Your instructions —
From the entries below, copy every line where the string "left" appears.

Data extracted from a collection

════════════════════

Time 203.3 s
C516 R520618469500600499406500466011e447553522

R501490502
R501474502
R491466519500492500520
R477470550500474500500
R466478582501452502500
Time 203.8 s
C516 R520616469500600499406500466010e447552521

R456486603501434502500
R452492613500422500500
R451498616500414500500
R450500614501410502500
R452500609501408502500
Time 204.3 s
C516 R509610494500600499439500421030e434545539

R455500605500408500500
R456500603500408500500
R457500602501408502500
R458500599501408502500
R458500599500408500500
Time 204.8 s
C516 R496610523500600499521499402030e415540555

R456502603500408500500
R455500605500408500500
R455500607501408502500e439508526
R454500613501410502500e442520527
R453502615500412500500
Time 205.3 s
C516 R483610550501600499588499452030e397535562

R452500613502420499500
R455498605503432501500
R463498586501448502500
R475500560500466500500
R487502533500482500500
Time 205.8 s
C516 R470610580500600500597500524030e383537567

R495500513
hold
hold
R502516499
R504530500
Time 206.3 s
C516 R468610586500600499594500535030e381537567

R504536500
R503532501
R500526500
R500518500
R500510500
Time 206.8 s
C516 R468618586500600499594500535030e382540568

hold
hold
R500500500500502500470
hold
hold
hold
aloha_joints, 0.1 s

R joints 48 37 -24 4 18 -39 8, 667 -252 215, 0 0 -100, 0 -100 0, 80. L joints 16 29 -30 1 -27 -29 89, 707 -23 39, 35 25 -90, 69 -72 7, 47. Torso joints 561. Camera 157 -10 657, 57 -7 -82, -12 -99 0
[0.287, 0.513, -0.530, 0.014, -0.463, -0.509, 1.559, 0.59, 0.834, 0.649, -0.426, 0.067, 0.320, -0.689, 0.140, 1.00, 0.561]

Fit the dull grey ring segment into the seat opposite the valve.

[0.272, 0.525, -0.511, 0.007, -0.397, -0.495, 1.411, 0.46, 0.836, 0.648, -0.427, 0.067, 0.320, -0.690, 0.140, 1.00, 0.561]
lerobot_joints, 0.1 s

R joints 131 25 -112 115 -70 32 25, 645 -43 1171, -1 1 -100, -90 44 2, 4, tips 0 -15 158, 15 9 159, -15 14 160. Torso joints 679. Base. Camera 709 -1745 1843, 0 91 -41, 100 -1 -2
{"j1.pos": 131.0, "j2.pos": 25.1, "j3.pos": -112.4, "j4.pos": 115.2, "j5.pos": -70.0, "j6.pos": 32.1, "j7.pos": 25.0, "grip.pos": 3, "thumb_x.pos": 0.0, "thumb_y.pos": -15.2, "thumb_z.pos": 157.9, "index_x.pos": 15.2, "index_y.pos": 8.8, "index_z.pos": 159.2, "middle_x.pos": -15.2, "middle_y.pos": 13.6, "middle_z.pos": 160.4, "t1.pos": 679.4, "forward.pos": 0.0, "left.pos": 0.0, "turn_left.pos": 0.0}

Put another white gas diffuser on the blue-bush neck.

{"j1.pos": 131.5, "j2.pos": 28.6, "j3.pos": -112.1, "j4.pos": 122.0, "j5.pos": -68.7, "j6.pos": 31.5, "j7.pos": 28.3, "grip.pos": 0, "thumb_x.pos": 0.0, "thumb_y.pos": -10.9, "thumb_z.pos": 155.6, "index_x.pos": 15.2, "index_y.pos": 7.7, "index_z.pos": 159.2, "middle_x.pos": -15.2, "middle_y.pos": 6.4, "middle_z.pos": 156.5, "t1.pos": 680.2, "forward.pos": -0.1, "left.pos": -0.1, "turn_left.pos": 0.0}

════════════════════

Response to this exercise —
{"j1.pos": 131.0, "j2.pos": 25.1, "j3.pos": -112.4, "j4.pos": 115.2, "j5.pos": -70.0, "j6.pos": 32.1, "j7.pos": 25.0, "grip.pos": 3, "thumb_x.pos": 0.0, "thumb_y.pos": -15.2, "thumb_z.pos": 157.9, "index_x.pos": 15.2, "index_y.pos": 8.8, "index_z.pos": 159.2, "middle_x.pos": -15.2, "middle_y.pos": 13.6, "middle_z.pos": 160.4, "t1.pos": 679.4, "forward.pos": 0.0, "left.pos": 0.0, "turn_left.pos": 0.0}
{"j1.pos": 131.5, "j2.pos": 28.6, "j3.pos": -112.1, "j4.pos": 122.0, "j5.pos": -68.7, "j6.pos": 31.5, "j7.pos": 28.3, "grip.pos": 0, "thumb_x.pos": 0.0, "thumb_y.pos": -10.9, "thumb_z.pos": 155.6, "index_x.pos": 15.2, "index_y.pos": 7.7, "index_z.pos": 159.2, "middle_x.pos": -15.2, "middle_y.pos": 6.4, "middle_z.pos": 156.5, "t1.pos": 680.2, "forward.pos": -0.1, "left.pos": -0.1, "turn_left.pos": 0.0}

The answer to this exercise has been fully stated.